Trains and subways ran day and night from sector to sector, racing noisily from one place to another, much like the people they carried, rattling windows and making the taller buildings quiver in their wake.

The buildings in MiraCletus were some of the oldest in Neo-Midgar, almost as old as the city itself. In sectors two and three, a structure was considered ancient if it lived out five years, but in six the oldest building was a non-descript, twelve-story lodging facility. In its tenth year, it was still in fairly good condition. Its apartments were clean and spacious, and once a boarder moved out a new one grabbed it up within the week.

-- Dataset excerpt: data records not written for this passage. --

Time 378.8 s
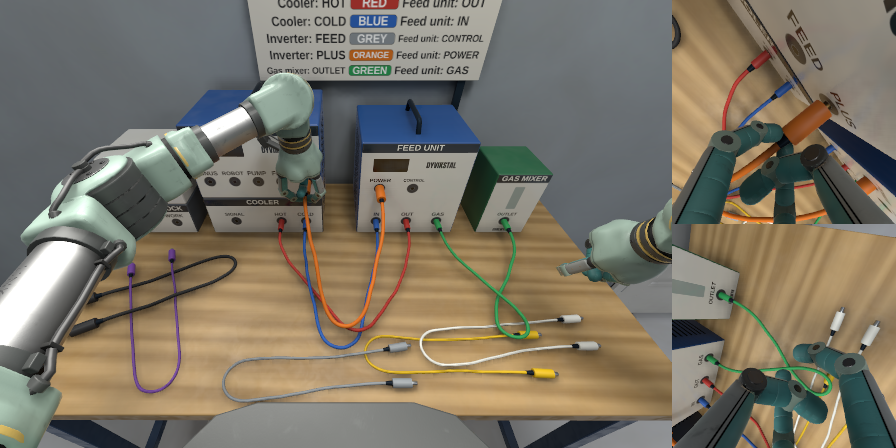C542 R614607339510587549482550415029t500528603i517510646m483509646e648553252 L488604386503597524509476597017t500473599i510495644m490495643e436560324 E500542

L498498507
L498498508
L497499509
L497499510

The floors were carpeted thinly in a sidewalk gray material that ran down the halls and spilled into each room like dried cement, covering the bare floorboards underneath with an emaciated layer of matting. The walls and ceilings of each chamber were sanitarium white, the doors a dull, dirt brown. Empty, each apartment was like the ward of a hospital, a place where a man could be put in a strait-jacket and left to lose his mind. Full of furniture, potted plants, hanging pictures, and other trinkets, the rooms became less so as they took on the personality of the renter.

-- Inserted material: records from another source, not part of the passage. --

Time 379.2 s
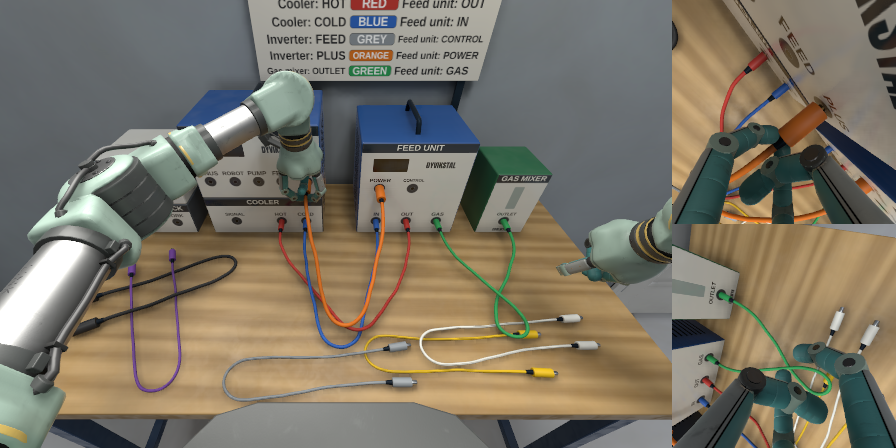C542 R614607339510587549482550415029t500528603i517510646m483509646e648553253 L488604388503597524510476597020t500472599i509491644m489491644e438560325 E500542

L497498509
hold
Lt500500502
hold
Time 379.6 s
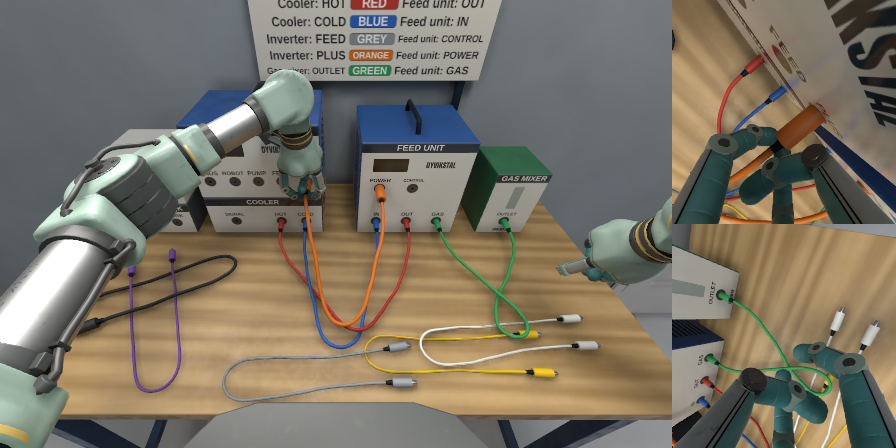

One apartment, however, looked almost as it had before it was rented.

There were no pictures, no plants, no curtains on the windows, none but the most necessary furniture. The most notable features of the apartment were the mismatched bookshelves lining one wall of the living room. Each shelf was haphazardly stacked with books of different sizes and colors, adding dischord to a world of gray and white unpretentiousness, made that way only because of the barrenness of the chamber.

A sound pervaded the silence of the apartment, floating through the empty calm as the only sign of life. A running shower. In the stillness, it seemed somewhat out of place.

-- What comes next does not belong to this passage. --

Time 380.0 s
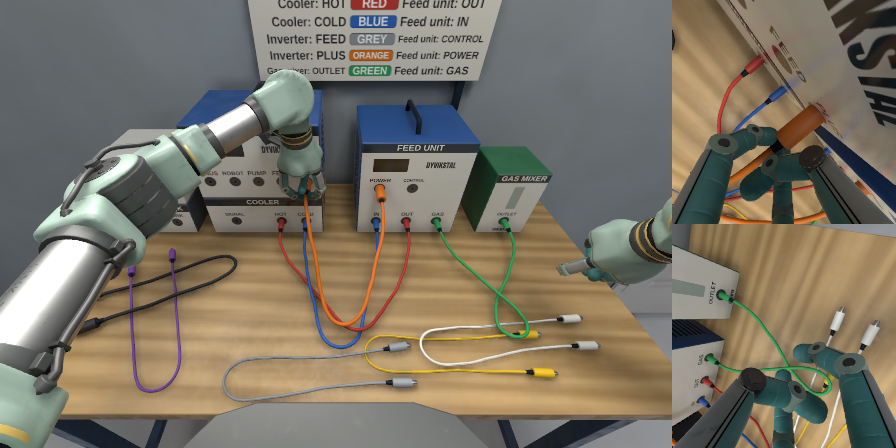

The door to the tiny bathroom was closed to keep in the heat. The mirror was fogged with steam and everything else was covered in a blanket of moisture, as if the walls were sweating. A bland white curtain sheltered the tub.

Water hit the linoleum of the bath like needles or pelted against the chest of a pale, lanky man standing with his face to the spout, his eyes closed. Water dripped from the fingertips of his right hand, and from the claw-like digits of the golden metal left arm that had replaced his flesh and bone from the elbow down. Clumped strands of black hair streamed down his shoulders and back.

With slow movements, the man leaned forward, crossing his forearms and resting them on the water-stained tiles. The water fell on his hair, running in rivulets down his face and neck like a downpour of tears, dripping off of his nose and chin.

His burden lay heavy upon him.

Even in sector six, the heavy boot of rivalry existed as one man stepped on another, straining for a site where they could see over their problems to their dreams. Often the younger men could out-step the older ones. There was a factory situated among some decaying buildings, run by an elderly gentleman who'd had it passed down to him from his father, from Midgar. It was not strong enough, not ambitious enough, to fight against the crushing heel of competition. Downsizing was the word the owner had used. The list had been posted on the cafeteria door for all to see. One after another, the men had glanced at it, hoping not to see their name. Some smiled, high-fiving their buddies. Some trudged through the door, shoulders slumped at the realization of how little time two weeks notice really was. This was a recognition they knew no one envied.

Almost the last name on the list, in alphabetical order. Valentine, Vincent.

The water hitting him couldn't dissolve the burden. Vincent twitched his aching shoulders and turned the shower off.